Durant tout le mois de juillet, nous partons à la chasse aux trésors de la nature. Premier épisode non loin de Porrentruy, aux côtés d’un paléontologue.

Le massif jurassien est un paradis pour les chasseurs de fossiles

L’air vibre dans la chaleur du milieu de journée. Sur cette parcelle caillouteuse creusée entre deux champs labourés, pas le moindre souffle de vent pour rafraîchir l’atmosphère. Ça sent la pierre chaude et la poussière. Nous sommes sur la colline du Banné, proéminence calcaire qui domine Porrentruy et qui fait le bonheur des paléontologues depuis le XIXe siècle.
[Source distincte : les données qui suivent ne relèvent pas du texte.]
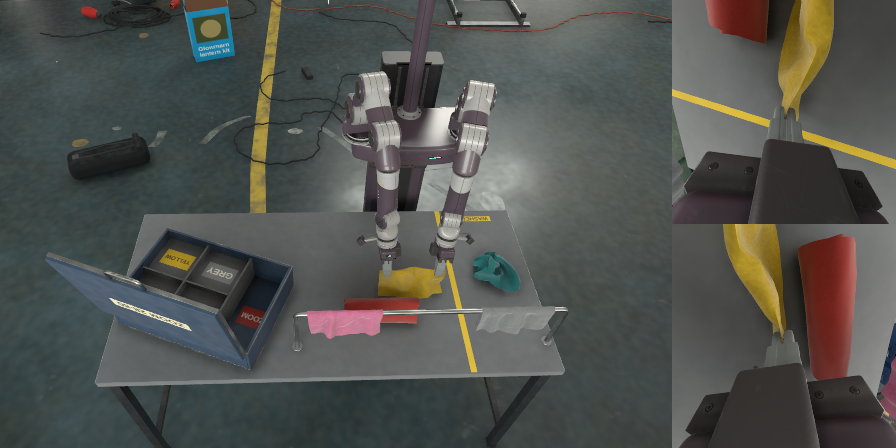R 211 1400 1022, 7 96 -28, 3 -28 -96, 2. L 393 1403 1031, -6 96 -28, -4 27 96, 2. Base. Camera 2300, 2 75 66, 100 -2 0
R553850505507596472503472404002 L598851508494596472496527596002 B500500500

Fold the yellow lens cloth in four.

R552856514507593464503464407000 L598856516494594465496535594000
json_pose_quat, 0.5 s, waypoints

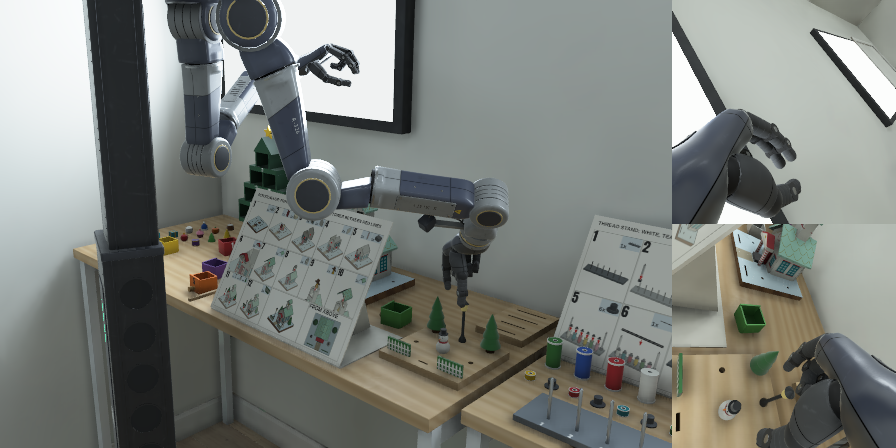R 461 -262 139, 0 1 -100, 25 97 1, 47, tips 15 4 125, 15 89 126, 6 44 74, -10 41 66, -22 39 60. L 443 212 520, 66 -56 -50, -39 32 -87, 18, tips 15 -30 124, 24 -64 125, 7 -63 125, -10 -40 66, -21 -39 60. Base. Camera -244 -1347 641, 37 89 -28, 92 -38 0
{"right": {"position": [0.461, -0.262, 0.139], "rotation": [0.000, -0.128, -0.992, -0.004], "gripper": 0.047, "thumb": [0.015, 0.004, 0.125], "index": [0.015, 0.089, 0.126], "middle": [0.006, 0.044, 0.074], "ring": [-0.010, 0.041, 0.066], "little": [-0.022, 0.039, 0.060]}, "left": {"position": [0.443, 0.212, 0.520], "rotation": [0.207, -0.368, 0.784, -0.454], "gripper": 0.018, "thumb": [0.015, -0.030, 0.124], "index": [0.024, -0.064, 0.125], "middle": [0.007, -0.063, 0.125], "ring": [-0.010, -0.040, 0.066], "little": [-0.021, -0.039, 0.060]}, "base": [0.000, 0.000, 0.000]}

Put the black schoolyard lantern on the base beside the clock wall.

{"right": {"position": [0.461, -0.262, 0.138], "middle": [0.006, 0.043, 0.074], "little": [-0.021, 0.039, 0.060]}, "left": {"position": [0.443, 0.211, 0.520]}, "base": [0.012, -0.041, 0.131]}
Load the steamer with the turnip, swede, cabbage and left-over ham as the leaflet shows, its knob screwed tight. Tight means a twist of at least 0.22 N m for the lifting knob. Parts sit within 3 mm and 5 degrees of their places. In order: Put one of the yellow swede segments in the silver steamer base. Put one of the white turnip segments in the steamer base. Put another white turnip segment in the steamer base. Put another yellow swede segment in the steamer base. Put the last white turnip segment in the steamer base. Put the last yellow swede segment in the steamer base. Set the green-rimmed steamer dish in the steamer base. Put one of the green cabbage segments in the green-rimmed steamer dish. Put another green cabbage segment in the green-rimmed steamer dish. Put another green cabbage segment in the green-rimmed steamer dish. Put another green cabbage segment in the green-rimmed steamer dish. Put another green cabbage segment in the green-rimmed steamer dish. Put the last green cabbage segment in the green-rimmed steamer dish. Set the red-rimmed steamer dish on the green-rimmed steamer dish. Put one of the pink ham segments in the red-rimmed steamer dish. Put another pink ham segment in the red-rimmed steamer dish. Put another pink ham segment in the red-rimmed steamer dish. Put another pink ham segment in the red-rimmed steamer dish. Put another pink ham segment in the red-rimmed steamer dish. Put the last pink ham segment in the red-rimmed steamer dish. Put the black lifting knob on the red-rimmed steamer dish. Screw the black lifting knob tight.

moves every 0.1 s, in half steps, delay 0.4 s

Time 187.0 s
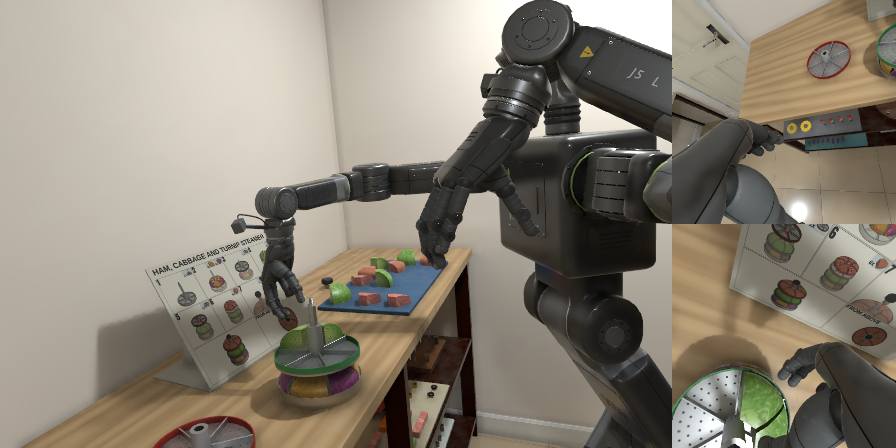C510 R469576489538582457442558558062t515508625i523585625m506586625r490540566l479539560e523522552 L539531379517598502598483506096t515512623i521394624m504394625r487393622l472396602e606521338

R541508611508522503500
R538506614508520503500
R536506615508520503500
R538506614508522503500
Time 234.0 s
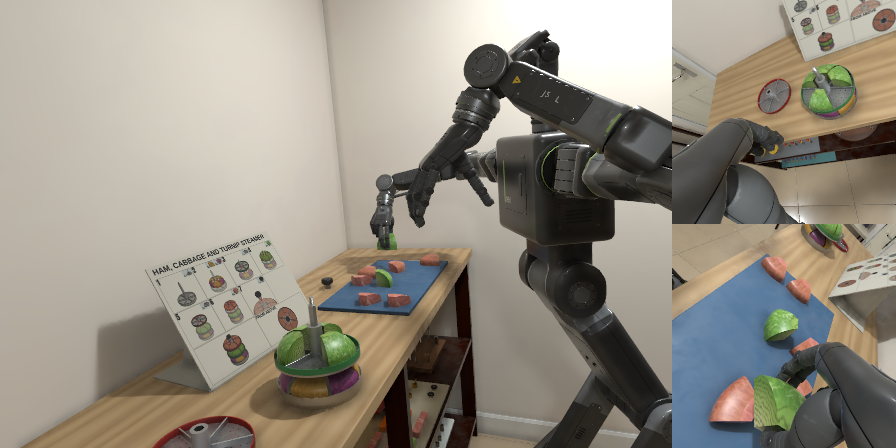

Le site jurassien est si riche en vestiges préhistoriques qu’il a donné son nom à un type de sédiments fossilifères: les marnes du Banné. «La roche friable qui se trouve sous nos pieds est un témoin de ce à quoi ressemblait le Jura 152 millions d’années avant notre ère, explique Gaël Comment, conservateur au Jurassica Museum de Porrentruy. Il s’agissait d’une zone de plages et de lagons, parfois recouverte par les eaux de l’océan Téthys en fonction des variations climatiques.» Juste à côté du lieu où nous nous trouvons, les scientifiques ont d’ailleurs mis au jour des traces de dinosaures. Mais alors, nous pourrions trouver des ossements de diplodocus? «En théorie, oui, sourit Gaël Comment. Mais rien ne le garantit. Pour qu’un squelette se conserve, il faut qu’il soit rapidement enfoui dans le sol. Les plages du jurassique ne présentaient pas les caractéristiques idéales pour cela.» Peu importe les doutes du chercheur: il n’en faut pas plus pour éveiller les espoirs d’un paléontologue amateur.

Sueur et patience
Un tintement métallique, puis un autre: agenouillé au milieu de l’étendue de roche claire qui réverbère la lumière du soleil, Gaël Comment creuse en s’aidant d’un marteau à l’extrémité pointue. La chaleur de cette journée estivale nous met vite en sueur. Attentifs à la moindre forme inhabituelle qui pourrait indiquer la présence d’un fossile, nous scrutons chaque caillou avant de les écarter de la main. La poussière s’élève dans l’air, recouvre nos mains, pénètre dans nos narines. Soudain, une arête trop régulière, une bosse trop arrondie: c’est un fossile. Grattant le sol du bout des doigts, Gaël Comment libère l’objet du carcan de sable et de roche dans lequel il est enfoui depuis des millions d’années. «C’est ce que l’on appelle un bivalve, explique-t-il en époussetant sa trouvaille. Un coquillage rempli de sédiments qui se sont peu à peu fossilisés.» Rien de bien excitant pour le paléontologue, qui dépose le bivalve dans une seille en plastique. Dix minutes plus tard à peine, le seau noir contient sept autres spécimens. Parmi eux, une amusante coquille en pointe, ­typique de la région, évoque la présence d’Harpagodes oceani, un gastéropode dont la carapace était dotée de six extensions allongées.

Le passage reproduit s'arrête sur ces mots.